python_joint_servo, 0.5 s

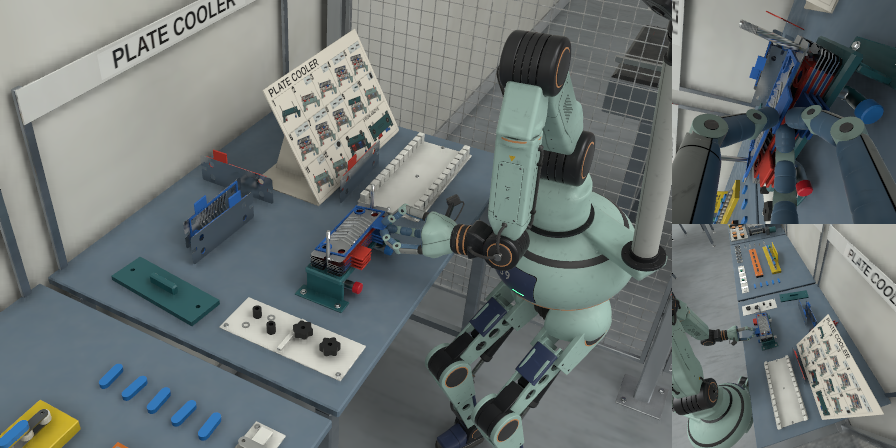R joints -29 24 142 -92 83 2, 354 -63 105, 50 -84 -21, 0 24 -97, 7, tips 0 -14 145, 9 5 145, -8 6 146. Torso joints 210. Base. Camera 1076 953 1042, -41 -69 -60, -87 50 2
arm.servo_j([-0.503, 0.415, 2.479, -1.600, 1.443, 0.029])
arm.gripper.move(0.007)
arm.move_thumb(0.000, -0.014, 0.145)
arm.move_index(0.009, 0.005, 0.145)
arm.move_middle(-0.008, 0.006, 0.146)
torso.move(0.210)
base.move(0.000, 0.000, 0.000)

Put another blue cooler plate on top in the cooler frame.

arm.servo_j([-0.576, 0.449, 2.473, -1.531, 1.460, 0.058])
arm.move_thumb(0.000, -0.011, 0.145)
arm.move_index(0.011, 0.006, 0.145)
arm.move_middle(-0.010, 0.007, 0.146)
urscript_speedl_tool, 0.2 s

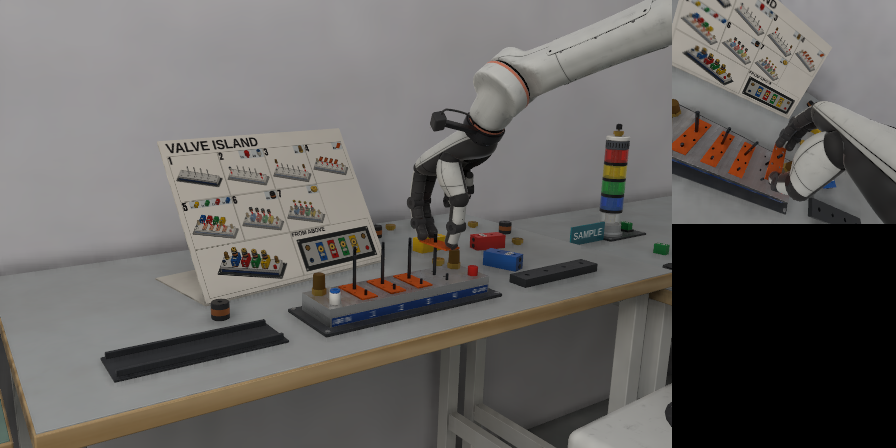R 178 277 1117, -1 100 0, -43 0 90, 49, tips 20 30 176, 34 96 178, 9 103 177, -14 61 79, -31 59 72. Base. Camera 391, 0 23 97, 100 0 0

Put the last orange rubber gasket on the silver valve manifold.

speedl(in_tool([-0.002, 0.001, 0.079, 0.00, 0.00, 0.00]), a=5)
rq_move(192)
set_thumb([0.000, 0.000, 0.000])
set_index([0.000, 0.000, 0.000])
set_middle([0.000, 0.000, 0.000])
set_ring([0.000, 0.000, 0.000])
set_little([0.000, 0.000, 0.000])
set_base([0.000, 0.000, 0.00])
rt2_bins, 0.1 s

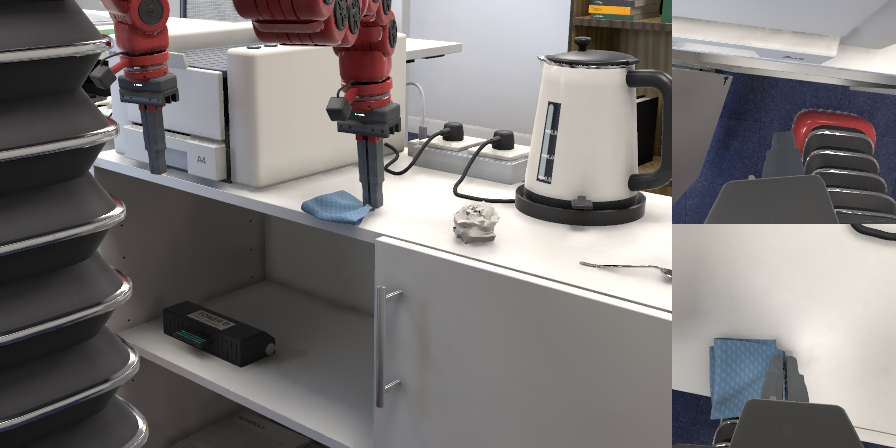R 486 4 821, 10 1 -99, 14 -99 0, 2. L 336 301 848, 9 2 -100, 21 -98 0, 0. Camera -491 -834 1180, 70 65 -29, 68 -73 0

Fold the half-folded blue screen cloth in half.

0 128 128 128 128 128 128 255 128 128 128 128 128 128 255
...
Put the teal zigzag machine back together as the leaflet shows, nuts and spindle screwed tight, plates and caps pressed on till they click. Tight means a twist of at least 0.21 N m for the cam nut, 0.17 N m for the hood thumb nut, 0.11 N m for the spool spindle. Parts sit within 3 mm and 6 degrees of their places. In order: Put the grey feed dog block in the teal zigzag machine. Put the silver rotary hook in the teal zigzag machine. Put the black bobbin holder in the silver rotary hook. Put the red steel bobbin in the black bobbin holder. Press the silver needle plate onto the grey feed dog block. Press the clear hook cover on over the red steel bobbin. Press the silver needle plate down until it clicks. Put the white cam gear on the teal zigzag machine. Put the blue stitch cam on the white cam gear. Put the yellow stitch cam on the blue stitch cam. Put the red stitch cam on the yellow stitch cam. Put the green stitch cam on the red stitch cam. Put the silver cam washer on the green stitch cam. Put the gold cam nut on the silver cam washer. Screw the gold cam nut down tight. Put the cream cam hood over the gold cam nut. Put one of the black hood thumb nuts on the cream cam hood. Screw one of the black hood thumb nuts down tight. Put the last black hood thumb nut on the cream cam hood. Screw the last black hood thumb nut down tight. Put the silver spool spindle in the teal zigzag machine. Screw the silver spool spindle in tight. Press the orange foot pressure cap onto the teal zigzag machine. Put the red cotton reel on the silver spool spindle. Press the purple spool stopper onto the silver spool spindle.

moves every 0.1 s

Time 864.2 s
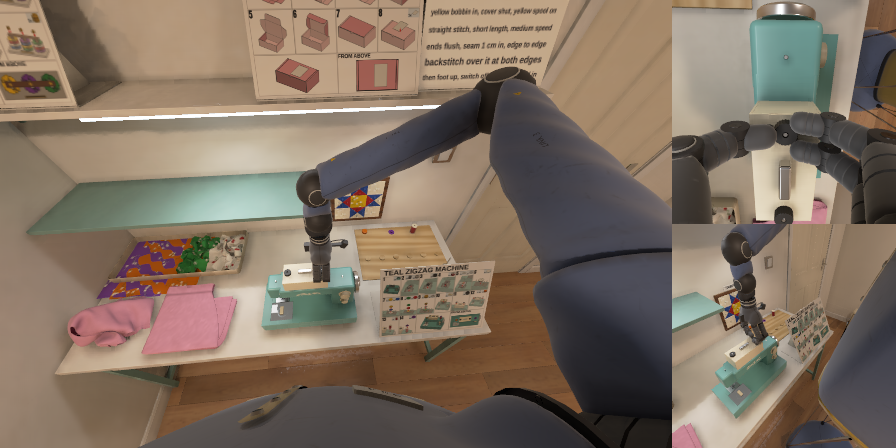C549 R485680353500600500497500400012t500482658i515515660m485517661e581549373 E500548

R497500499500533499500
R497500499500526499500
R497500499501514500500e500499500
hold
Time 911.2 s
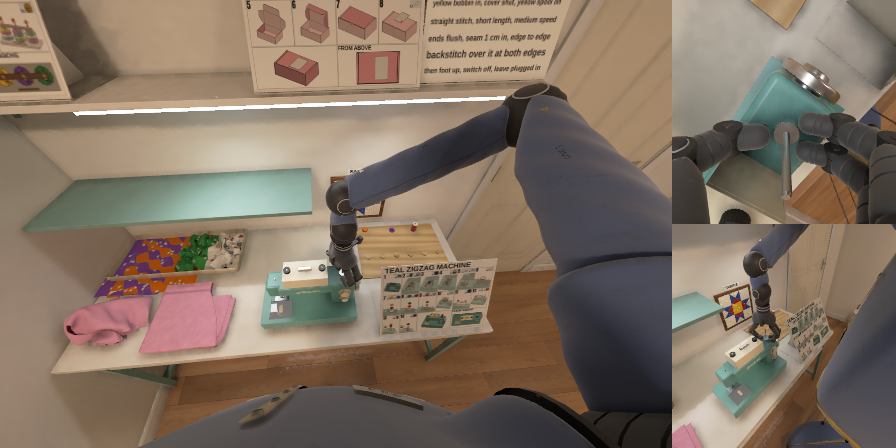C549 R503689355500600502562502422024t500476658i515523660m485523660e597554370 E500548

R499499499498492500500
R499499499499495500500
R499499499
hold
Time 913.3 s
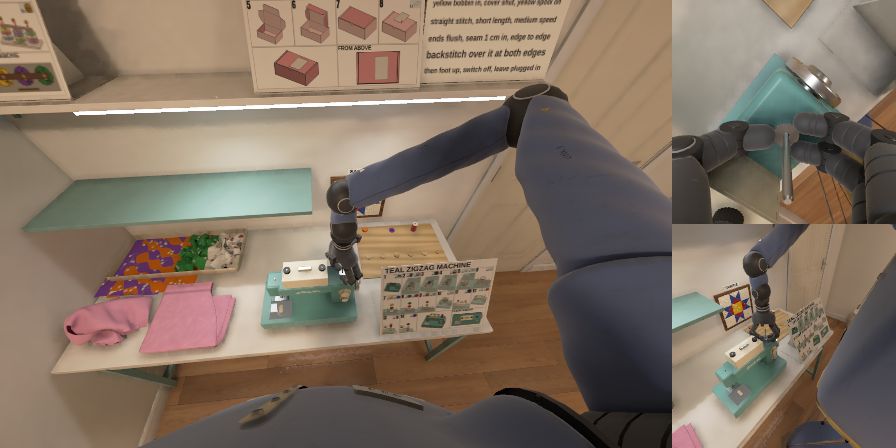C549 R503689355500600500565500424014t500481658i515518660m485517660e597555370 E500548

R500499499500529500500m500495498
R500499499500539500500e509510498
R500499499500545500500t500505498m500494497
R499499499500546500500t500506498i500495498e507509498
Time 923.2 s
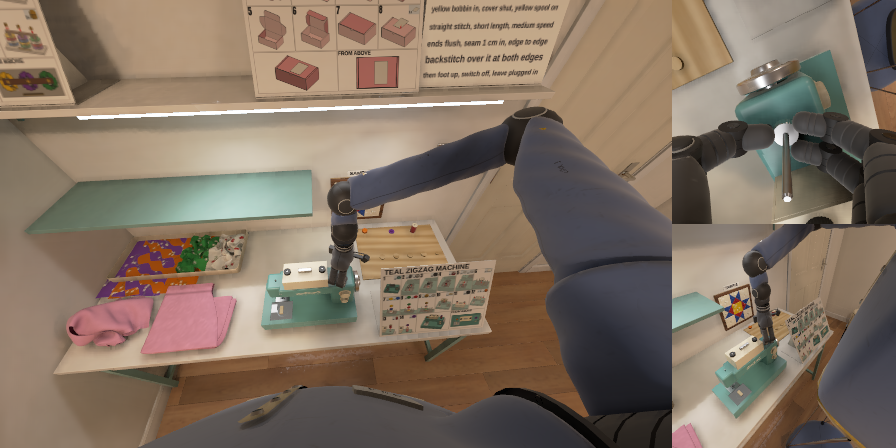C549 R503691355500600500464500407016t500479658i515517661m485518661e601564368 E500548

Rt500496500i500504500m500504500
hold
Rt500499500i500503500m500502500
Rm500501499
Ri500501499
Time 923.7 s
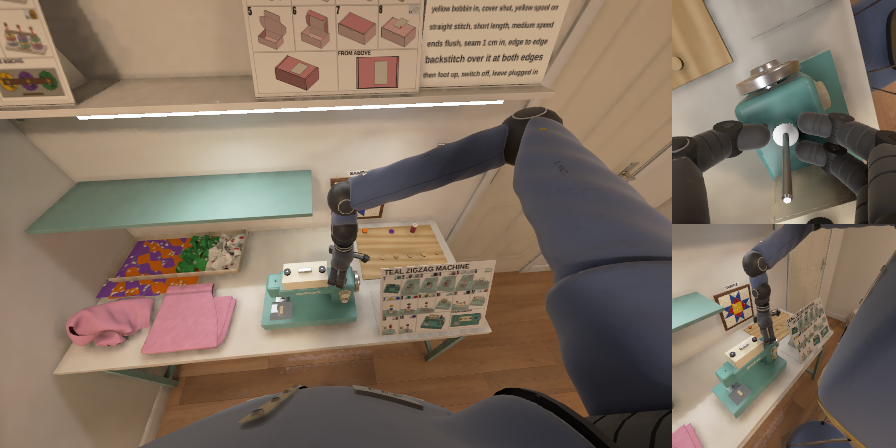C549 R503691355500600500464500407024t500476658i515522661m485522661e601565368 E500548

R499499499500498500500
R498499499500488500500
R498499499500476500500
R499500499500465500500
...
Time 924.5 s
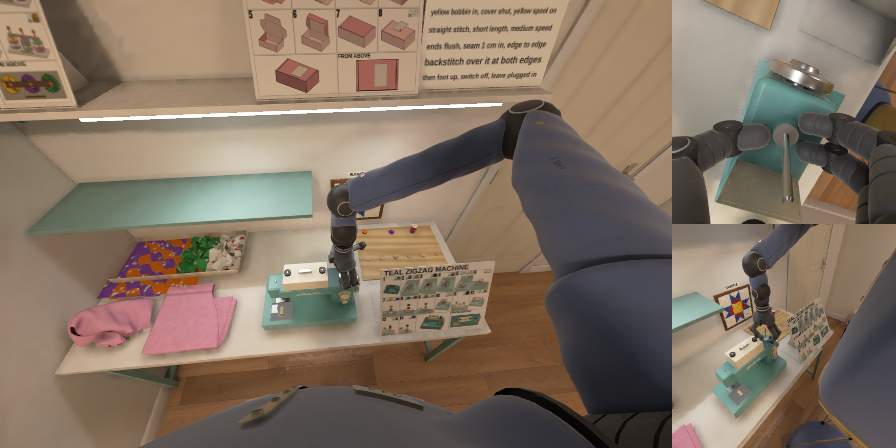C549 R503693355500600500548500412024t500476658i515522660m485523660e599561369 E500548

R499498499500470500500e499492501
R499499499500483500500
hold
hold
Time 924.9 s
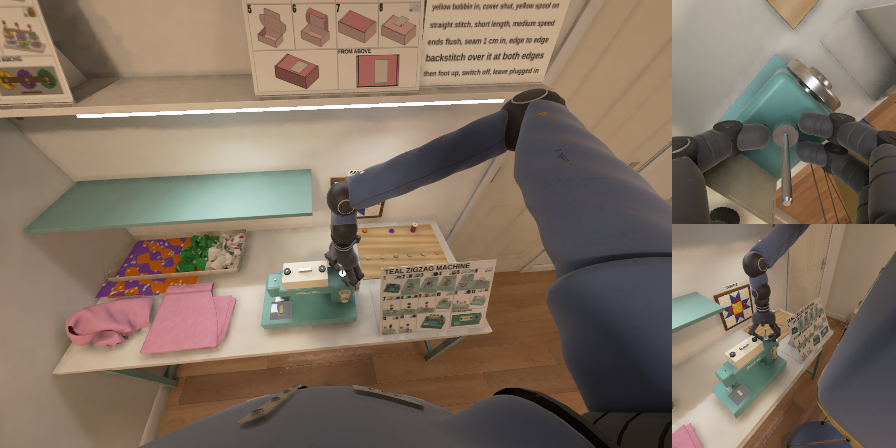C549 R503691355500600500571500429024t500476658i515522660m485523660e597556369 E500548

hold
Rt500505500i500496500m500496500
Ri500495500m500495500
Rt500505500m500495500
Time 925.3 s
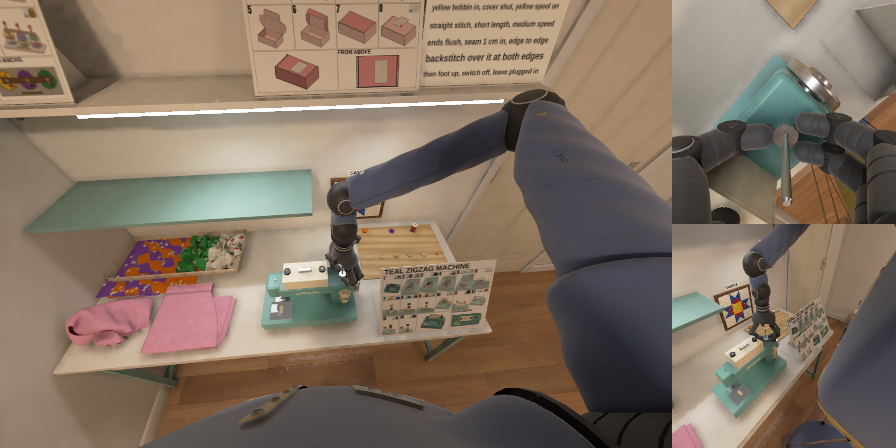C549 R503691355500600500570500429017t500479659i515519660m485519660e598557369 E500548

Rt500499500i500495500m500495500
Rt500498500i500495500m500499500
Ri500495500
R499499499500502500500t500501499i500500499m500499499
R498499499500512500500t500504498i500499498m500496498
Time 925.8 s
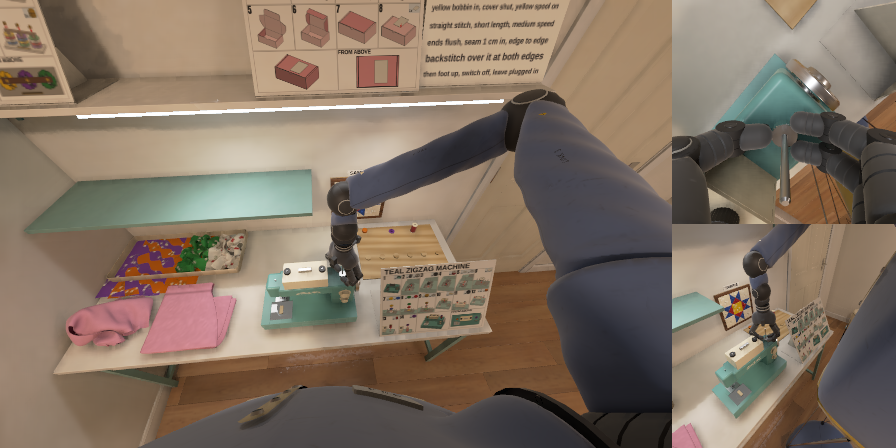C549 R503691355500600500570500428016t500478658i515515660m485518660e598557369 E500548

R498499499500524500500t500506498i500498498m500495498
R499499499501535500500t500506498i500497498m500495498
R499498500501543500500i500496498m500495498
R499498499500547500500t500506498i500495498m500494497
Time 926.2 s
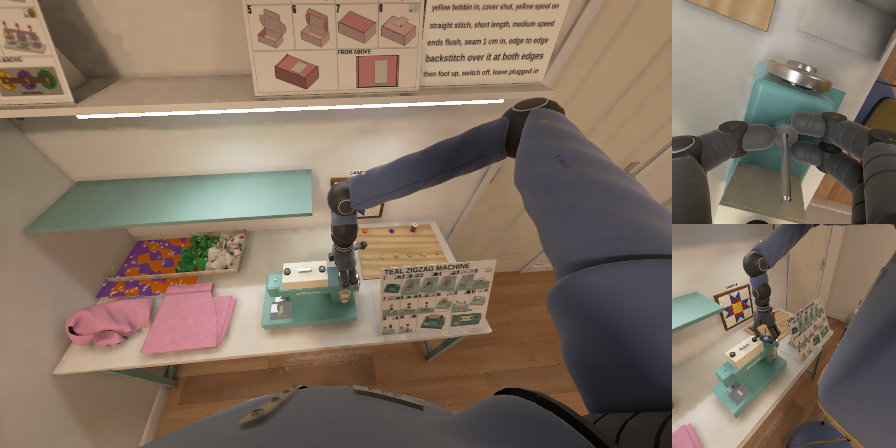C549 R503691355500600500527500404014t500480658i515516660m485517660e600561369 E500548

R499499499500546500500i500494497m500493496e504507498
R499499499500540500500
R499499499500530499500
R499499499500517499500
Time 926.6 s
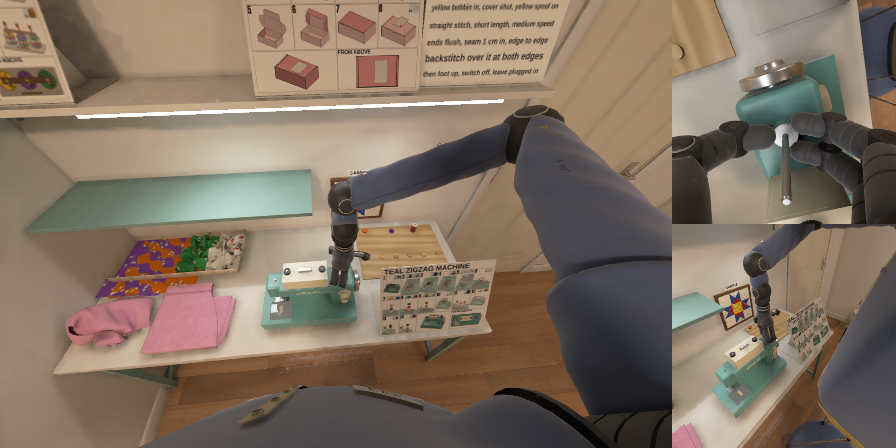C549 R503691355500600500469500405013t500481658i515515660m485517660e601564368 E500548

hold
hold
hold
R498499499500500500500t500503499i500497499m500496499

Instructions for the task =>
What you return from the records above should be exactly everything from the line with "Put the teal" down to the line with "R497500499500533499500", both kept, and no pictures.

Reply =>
Put the teal zigzag machine back together as the leaflet shows, nuts and spindle screwed tight, plates and caps pressed on till they click. Tight means a twist of at least 0.21 N m for the cam nut, 0.17 N m for the hood thumb nut, 0.11 N m for the spool spindle. Parts sit within 3 mm and 6 degrees of their places. In order: Put the grey feed dog block in the teal zigzag machine. Put the silver rotary hook in the teal zigzag machine. Put the black bobbin holder in the silver rotary hook. Put the red steel bobbin in the black bobbin holder. Press the silver needle plate onto the grey feed dog block. Press the clear hook cover on over the red steel bobbin. Press the silver needle plate down until it clicks. Put the white cam gear on the teal zigzag machine. Put the blue stitch cam on the white cam gear. Put the yellow stitch cam on the blue stitch cam. Put the red stitch cam on the yellow stitch cam. Put the green stitch cam on the red stitch cam. Put the silver cam washer on the green stitch cam. Put the gold cam nut on the silver cam washer. Screw the gold cam nut down tight. Put the cream cam hood over the gold cam nut. Put one of the black hood thumb nuts on the cream cam hood. Screw one of the black hood thumb nuts down tight. Put the last black hood thumb nut on the cream cam hood. Screw the last black hood thumb nut down tight. Put the silver spool spindle in the teal zigzag machine. Screw the silver spool spindle in tight. Press the orange foot pressure cap onto the teal zigzag machine. Put the red cotton reel on the silver spool spindle. Press the purple spool stopper onto the silver spool spindle.

moves every 0.1 s

Time 864.2 s
C549 R485680353500600500497500400012t500482658i515515660m485517661e581549373 E500548

R497500499500533499500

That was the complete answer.